Dahulu kala, hiduplah seorang janda yang memiliki dua orang anak perempuan — yang satu cantik dan rajin, sedang yang satu lagi buruk rupa dan pemalas. Tetapi si janda jauh lebih menyayangi anaknya sendiri yang jelek dan pemalas itu, karena ia adalah darah dagingnya sendiri; sedangkan anak tiri yang cantik dan rajin itu harus mengerjakan semua pekerjaan rumah, dan .dan diperlakukan layaknya si Abu dalam rumah itu.

Setiap hari, gadis malang itu harus duduk di tepi sumur di pinggir jalan, memintal dan memintal hingga jarinya berdarah.
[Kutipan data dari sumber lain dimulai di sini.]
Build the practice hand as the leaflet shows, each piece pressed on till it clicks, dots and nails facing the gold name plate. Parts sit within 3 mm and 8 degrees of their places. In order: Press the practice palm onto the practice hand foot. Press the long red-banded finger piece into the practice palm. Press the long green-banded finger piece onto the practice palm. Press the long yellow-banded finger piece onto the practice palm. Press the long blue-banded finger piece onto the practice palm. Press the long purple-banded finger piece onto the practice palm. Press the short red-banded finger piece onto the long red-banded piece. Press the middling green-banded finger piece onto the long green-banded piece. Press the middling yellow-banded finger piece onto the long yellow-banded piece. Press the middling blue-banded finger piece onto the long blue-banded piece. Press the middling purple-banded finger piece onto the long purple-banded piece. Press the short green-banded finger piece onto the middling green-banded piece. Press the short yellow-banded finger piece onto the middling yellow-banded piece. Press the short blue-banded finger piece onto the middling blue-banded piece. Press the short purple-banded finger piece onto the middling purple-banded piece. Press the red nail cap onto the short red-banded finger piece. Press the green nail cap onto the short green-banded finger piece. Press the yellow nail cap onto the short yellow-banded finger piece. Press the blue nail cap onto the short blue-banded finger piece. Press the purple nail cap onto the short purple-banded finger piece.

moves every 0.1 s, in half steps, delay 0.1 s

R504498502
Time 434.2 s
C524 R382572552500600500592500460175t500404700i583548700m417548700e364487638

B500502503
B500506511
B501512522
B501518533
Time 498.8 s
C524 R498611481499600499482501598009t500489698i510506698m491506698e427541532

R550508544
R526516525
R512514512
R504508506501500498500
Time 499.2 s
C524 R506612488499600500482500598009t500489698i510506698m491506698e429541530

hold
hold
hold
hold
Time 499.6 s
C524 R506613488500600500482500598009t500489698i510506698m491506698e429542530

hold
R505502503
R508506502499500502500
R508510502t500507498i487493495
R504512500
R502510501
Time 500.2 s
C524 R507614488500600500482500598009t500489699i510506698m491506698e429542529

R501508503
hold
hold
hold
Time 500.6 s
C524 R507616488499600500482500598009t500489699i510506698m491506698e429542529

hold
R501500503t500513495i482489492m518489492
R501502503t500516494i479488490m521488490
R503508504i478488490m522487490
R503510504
Pada suatu hari, gelendong pemintalnya ternoda darah, dan ia mencelupkannya ke dalam sumur untuk membasuhnya; tetapi gelendong itu terlepas dari tangannya dan jatuh ke dasar sumur. Ia mulai menangis, lalu berlari pulang menemui ibu tirinya dan menceritakan apa yang terjadi. Tetapi si ibu tiri memarahinya dengan kasar, dan begitu tak berperasaan hingga berkata, “Kalau begitu, karena kau sudah menjatuhkan gelendong itu, kau sendiri yang harus mengambilnya kembali.”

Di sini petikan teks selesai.